Here's Something: Jerusalem recognition a fitting Hanukkah gift

  • Mail this page!
  • Delicious
  • 2

Forget the Russia investigation, sexual harassment scandals, appointment of a Supreme Court justice or even the damage caused by wildfires and hurricanes this year.

The most consequential occurrence of 2017 took place Dec. 6 – just in time for this week’s Jewish Festival of Lights – when America formally recognized Jerusalem as Israel’s capital.

President Trump’s declaration was about 70 years overdue. American presidents have promised to recognize Jerusalem during their campaign bids, but haven’t. Trump promised, and did. As a result, shock, outrage, riots and marches ensued. Despite the fallout, Trump did the right thing.

While many Americans agree with the Arab rage, they forget the big picture. The modern state of Israel, in the works before World War II began, is the direct result of the Holocaust, in which Nazi Germany exterminated 6 million Jews. The state of Israel was a “final solution” of sorts by the international community, and a place of refuge for the perennially persecuted Jewish people. The land of Israel has a 3,000-year Jewish history. And the logical place for its capital is Jerusalem, where the seat of ancient Jewish government stood and where its foundation, the Temple Mount, still stands today.

I understand the inclination to question why Trump would stir the already perilous waters of the Middle East. Is he inciting hatred against Israelis and Americans? Is he ignorant of potential peace-process consequences? Does he even want peace? I don’t know his motivations, but I do know I like his willingness to stand up for what’s right.
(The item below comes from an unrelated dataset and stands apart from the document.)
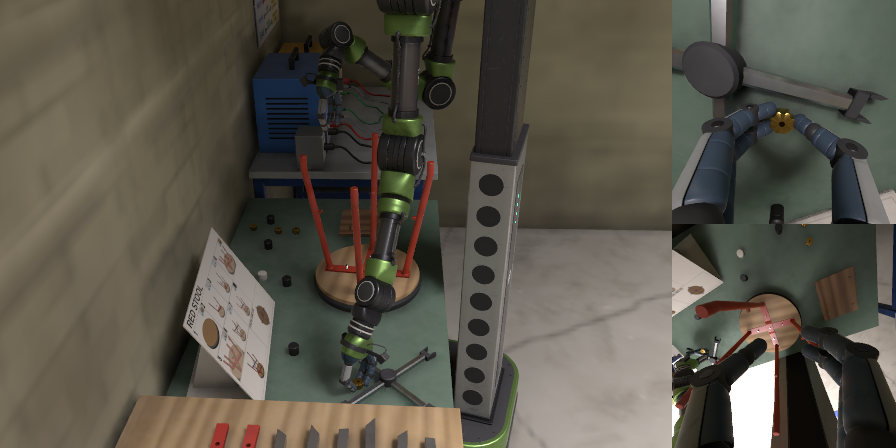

And what’s right in this case is standing by the Jewish people, who have a homeland they can call their own, where Jerusalem is the appropriate seat of government.

I studied abroad in Jerusalem in 1995 and went back in 1998 for a few months as a volunteer at an organization that helped Jewish immigrants, mostly those fleeing Russian persecution. The hot topic back in the 1990s was the Oslo accords, which primarily clamped down on expansion of Jewish settlements in Gaza and the West Bank as a concession for peace with the Palestinians.
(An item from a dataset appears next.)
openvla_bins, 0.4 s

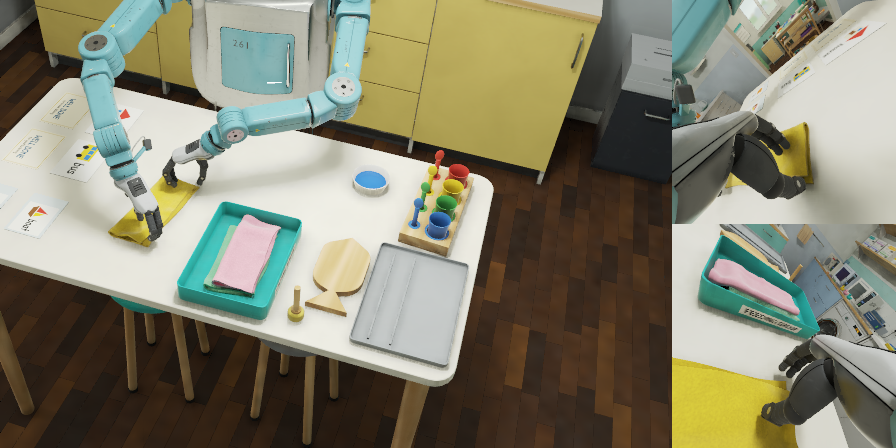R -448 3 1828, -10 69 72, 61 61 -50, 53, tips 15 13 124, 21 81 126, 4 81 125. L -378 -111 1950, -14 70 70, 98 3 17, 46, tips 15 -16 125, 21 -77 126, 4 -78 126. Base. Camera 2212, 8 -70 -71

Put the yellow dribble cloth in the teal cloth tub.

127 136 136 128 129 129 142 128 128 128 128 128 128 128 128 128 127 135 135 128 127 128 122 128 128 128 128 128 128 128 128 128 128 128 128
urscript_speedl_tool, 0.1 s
Well, we all know 25 years on that those peace accords have fizzled. Palestinian Muslims (let us not forget there are Palestinian Christians, too) insist that Jerusalem is their rightful capital and that the Jews are imposters. And, for them, this is why America’s recognition of Jerusalem as Israel’s capital is such an obstacle to the peace process. They want Jerusalem, too.
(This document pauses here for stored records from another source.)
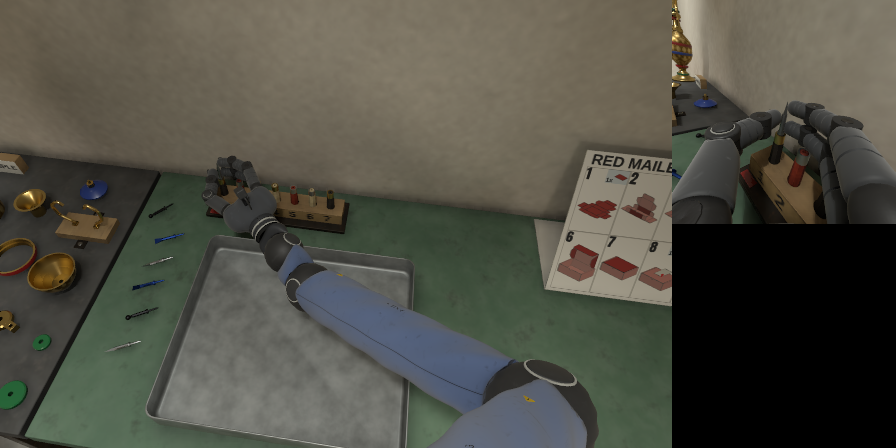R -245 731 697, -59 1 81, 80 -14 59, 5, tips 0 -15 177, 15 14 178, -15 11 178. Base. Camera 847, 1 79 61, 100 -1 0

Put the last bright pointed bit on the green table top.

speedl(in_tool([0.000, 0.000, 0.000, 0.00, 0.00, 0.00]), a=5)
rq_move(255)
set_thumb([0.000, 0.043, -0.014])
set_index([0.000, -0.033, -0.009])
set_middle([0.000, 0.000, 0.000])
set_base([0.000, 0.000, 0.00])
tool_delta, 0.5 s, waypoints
While there’s no denying Jews’ historical claim to Jerusalem, the reality on the ground proves Jerusalem is already Israel’s capital. The Knesset, Israel’s parliament building, is in Jerusalem. The prime minister resides there. The Supreme Court of Israel is there. The United States also has a consulate near the Knesset building (and will move its embassy there). Other nations have consulates in Jerusalem, as well.

So, Jerusalem is already Israel’s operating capital, and Trump just confirmed the obvious. Why it took America 70 years is a question for future generations to judge.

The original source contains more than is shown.